Mawere responds to Gono on indigenisation

http://nehandaradio.com/

on May 16, 2013 at 1:16 pm

By Mutumwa Mawere

In 1980, President Robert Mugabe was alive to the link between national 
unity, peace and progress and his words at independence sought to provide a 
guide as to what was to be expected. As we look back, we are compelled to 
review the progress made during the last 33 years.

Mugabe said: “Let us rejoice over our independence and recognise in it the 
need to dedicate ourselves to national unity, peace and progress.”

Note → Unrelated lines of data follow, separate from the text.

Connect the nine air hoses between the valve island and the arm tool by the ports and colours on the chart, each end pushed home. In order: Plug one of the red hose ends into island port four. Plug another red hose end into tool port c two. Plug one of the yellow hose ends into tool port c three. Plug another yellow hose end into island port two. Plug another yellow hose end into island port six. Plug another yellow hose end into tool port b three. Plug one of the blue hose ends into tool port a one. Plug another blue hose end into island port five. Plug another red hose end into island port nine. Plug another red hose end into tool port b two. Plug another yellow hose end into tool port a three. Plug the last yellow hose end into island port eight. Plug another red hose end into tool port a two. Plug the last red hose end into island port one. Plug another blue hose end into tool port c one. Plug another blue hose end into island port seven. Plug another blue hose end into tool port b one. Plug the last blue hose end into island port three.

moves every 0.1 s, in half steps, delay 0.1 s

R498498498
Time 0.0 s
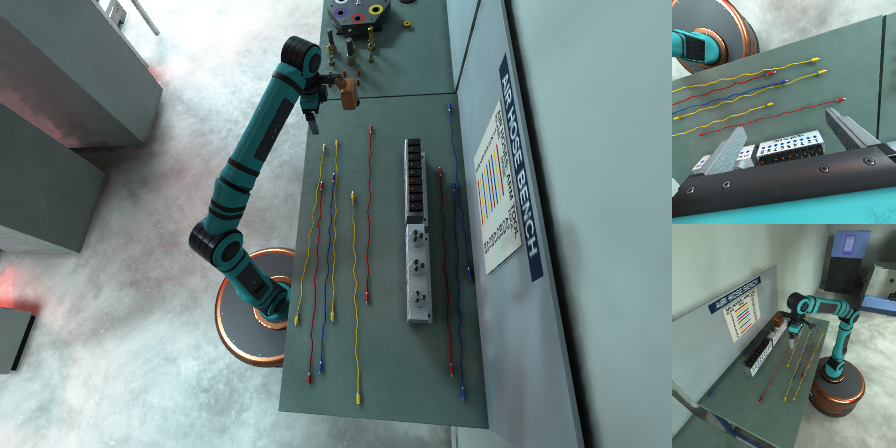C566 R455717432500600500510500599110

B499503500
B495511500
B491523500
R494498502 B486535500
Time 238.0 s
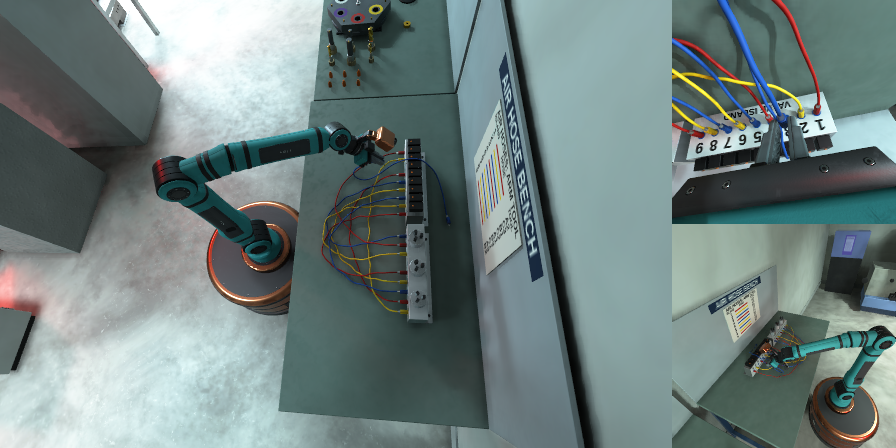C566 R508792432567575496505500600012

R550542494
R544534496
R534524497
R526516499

It is ironic that the forthcoming elections will be fought on the basis of 
which party can deliver the promise of shared prosperity when in 1980 this 
was the primary objective.

Notwithstanding, debate on indigenisation still rages on, but the divergent 
views on how best to approach the financial sector exposes the glaring lack 
of leadership on this key and fundamental public policy issue.

Reserve Bank of Zimbabwe (RBZ) governor Gideon Gono has expressed 
unhappiness about what he describes as the “one-size-fits-all” approach to 
indigenisation and economic empowerment.

In an article entitled ‘Reckless indigenisation disruptive to economy’, Gono 
seeks to advance his position that the approach to indigenisation that has 
so far been pursued by Indigenisation Minister Saviour Kasukuwere is 
reckless and disruptive to the economy.

Gono has a record that speaks volumes about what he believes in and it is 
important that the opportunity that he has opened by joining the battle of 
ideas on what matters to the future of Zimbabwe is taken advantage of.

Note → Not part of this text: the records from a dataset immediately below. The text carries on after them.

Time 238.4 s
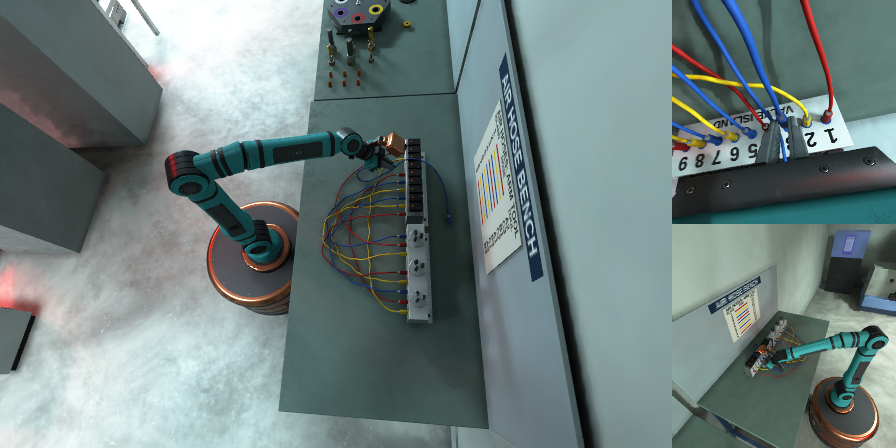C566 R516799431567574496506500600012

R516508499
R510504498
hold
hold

Gono makes the point that he has some valuable experiences that inform his 
worldview why the financial sector ought to be treated with caution and why 
Kasukuwere’s “one-size-fits-all” approach to indigenisation of the financial 
sector is considered by him to be inappropriate, disruptive and dangerous.

It is significant that Kasukuwere is a member of Mugabe’s Cabinet and 
although Gono and he were both appointed by Mugabe, it would appear that 
Gono’s statement above, if taken to its logical conclusion, would seem to 
suggest that it is aimed at Mugabe who has failed to rein in Kasukuwere.

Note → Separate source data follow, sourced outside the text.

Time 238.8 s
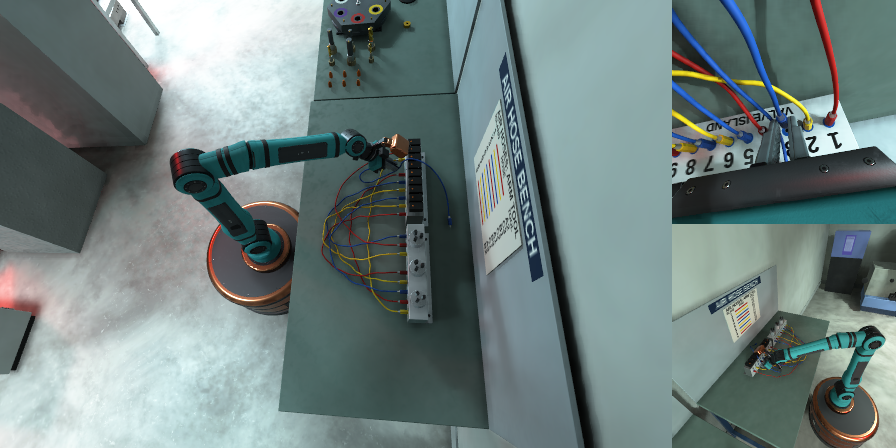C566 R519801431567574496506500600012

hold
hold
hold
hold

Although Mugabe to whom the attack by Gono seems to be aimed at, has not yet 
weighed in fully on his vision regarding the kind of reforms that need to be 
undertaken in the financial sector in order to advance the cause, what is 
now clear is that after 33 years in office, clarity on what needs to happen 
remains elusive at the top of the political chain.

Gono’s argument in support of indigenisation of a different kind in the 
financial sector is betrayed by an acceptance that the need for 
indigenisation is long-overdue and desirable.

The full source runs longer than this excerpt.